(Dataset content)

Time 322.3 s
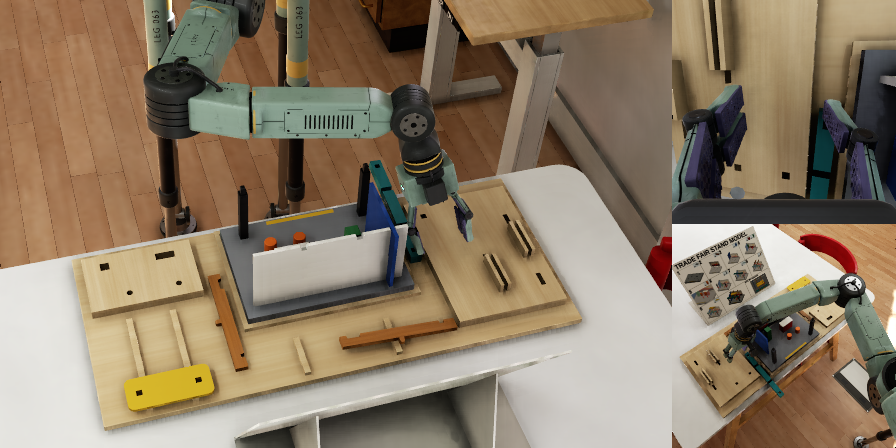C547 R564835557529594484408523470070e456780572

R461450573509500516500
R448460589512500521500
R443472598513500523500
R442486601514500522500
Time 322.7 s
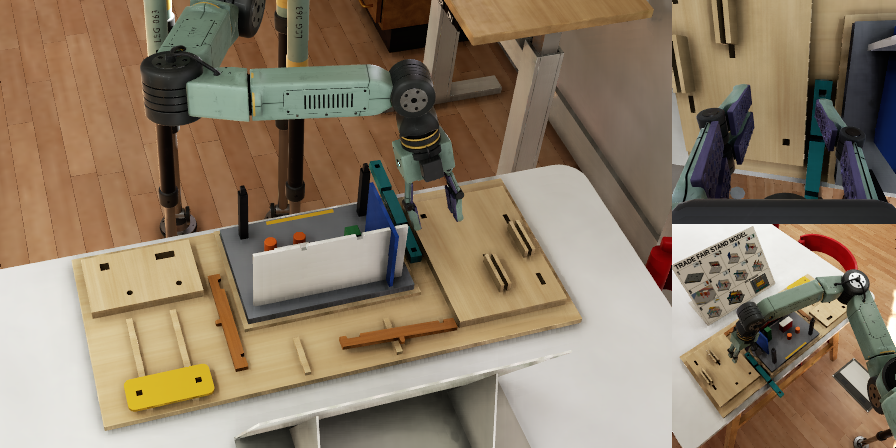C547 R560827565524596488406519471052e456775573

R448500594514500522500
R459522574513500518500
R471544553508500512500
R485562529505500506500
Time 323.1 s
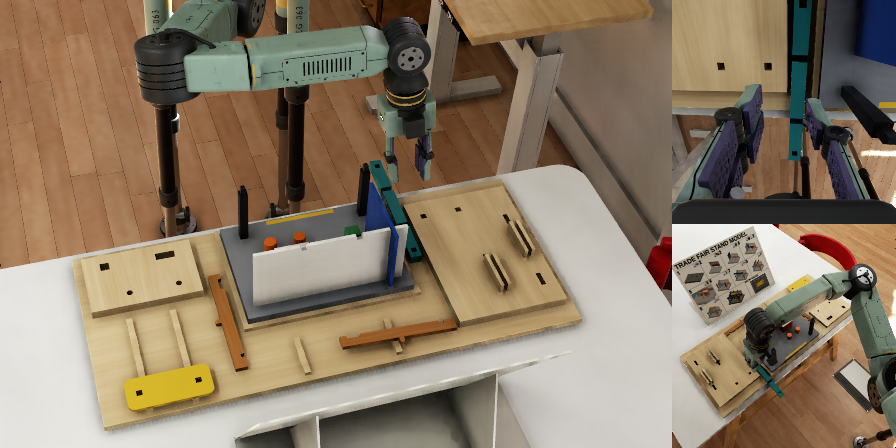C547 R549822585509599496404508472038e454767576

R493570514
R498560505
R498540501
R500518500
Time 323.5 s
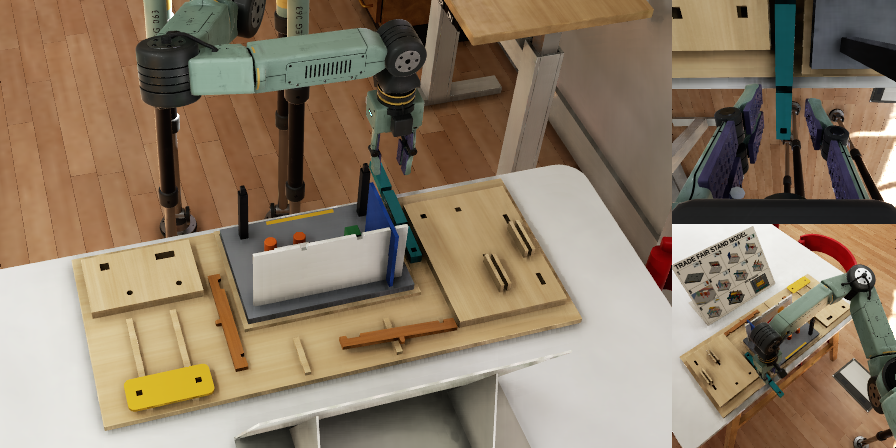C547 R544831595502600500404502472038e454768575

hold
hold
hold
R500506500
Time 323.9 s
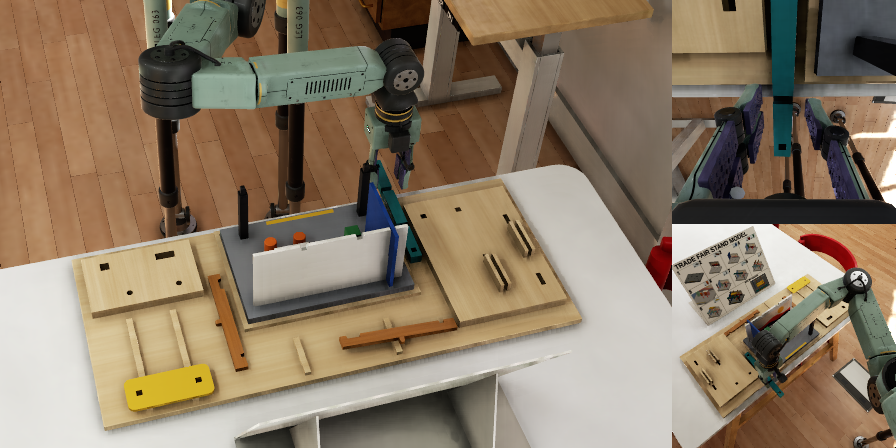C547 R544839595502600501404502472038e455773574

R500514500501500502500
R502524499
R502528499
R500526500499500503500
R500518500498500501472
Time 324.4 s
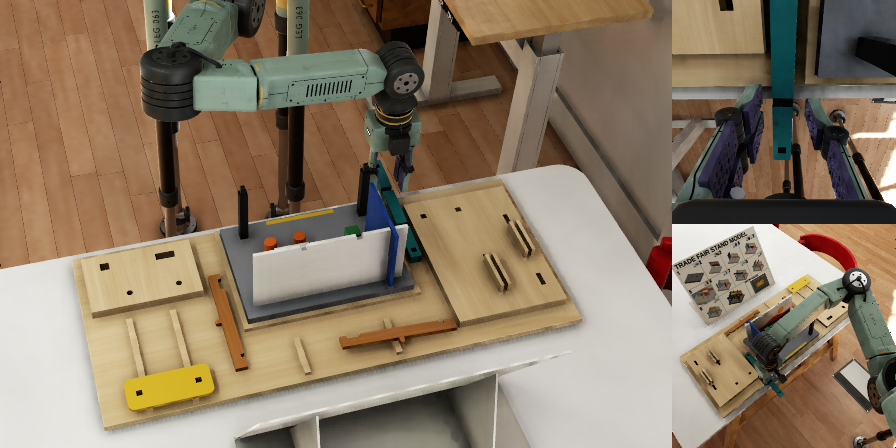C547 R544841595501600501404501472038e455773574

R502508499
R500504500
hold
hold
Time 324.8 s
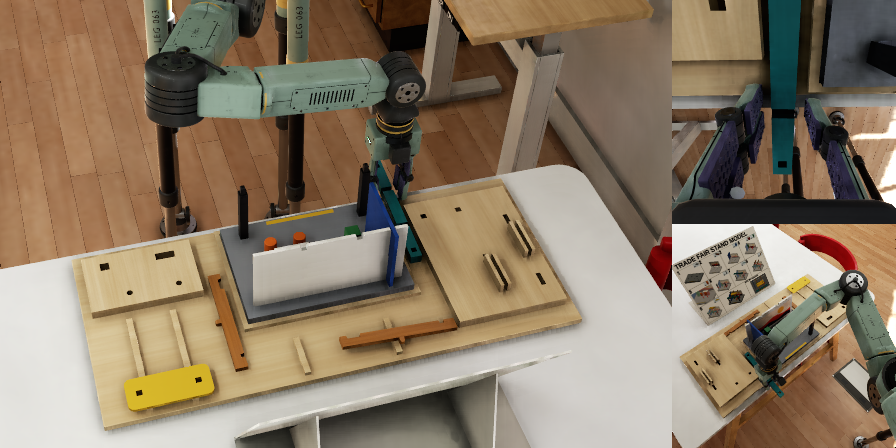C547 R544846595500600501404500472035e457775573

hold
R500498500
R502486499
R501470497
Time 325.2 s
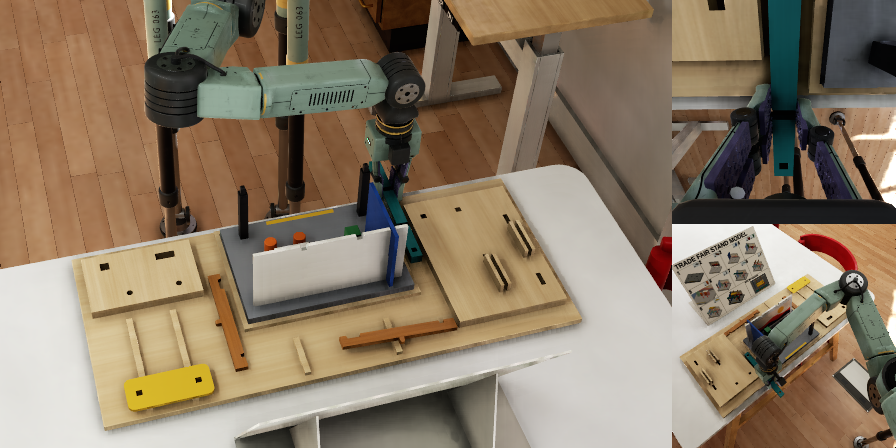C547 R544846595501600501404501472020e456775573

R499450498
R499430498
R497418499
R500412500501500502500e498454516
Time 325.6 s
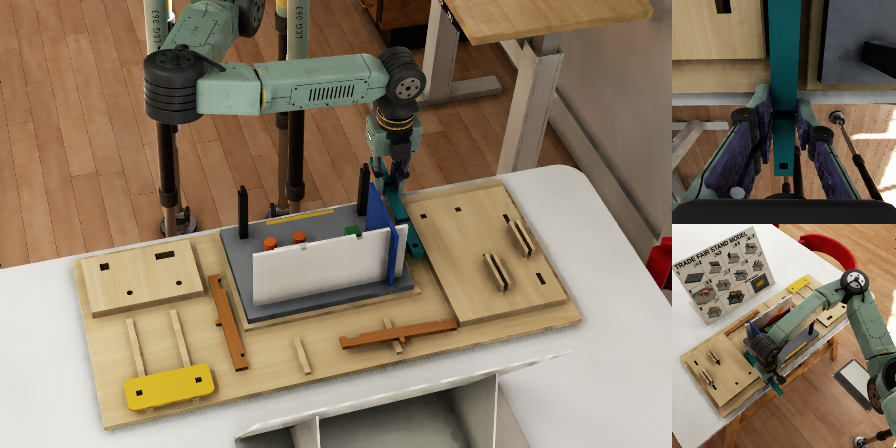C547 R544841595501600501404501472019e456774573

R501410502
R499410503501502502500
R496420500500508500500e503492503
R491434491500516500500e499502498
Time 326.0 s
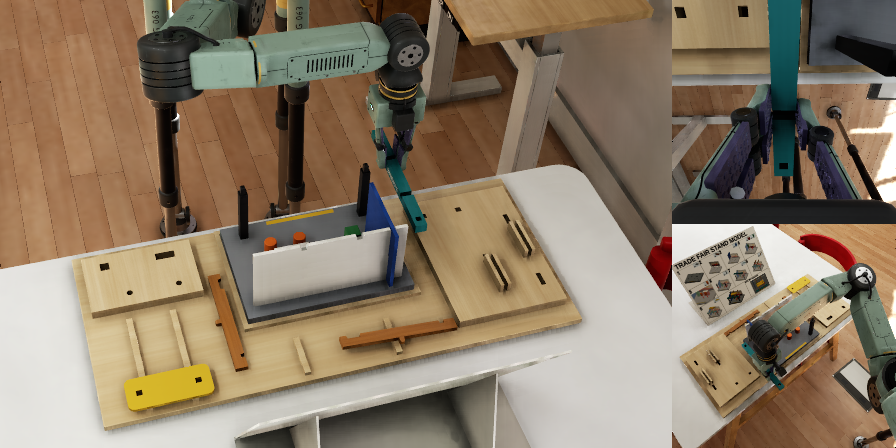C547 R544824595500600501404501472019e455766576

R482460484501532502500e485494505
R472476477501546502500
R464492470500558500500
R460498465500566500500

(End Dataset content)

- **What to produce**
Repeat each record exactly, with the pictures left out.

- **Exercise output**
Time 322.3 s
C547 R564835557529594484408523470070e456780572

R461450573509500516500
R448460589512500521500
R443472598513500523500
R442486601514500522500
Time 322.7 s
C547 R560827565524596488406519471052e456775573

R448500594514500522500
R459522574513500518500
R471544553508500512500
R485562529505500506500
Time 323.1 s
C547 R549822585509599496404508472038e454767576

R493570514
R498560505
R498540501
R500518500
Time 323.5 s
C547 R544831595502600500404502472038e454768575

hold
hold
hold
R500506500
Time 323.9 s
C547 R544839595502600501404502472038e455773574

R500514500501500502500
R502524499
R502528499
R500526500499500503500
R500518500498500501472
Time 324.4 s
C547 R544841595501600501404501472038e455773574

R502508499
R500504500
hold
hold
Time 324.8 s
C547 R544846595500600501404500472035e457775573

hold
R500498500
R502486499
R501470497
Time 325.2 s
C547 R544846595501600501404501472020e456775573

R499450498
R499430498
R497418499
R500412500501500502500e498454516
Time 325.6 s
C547 R544841595501600501404501472019e456774573

R501410502
R499410503501502502500
R496420500500508500500e503492503
R491434491500516500500e499502498
Time 326.0 s
C547 R544824595500600501404501472019e455766576

R482460484501532502500e485494505
R472476477501546502500
R464492470500558500500
R460498465500566500500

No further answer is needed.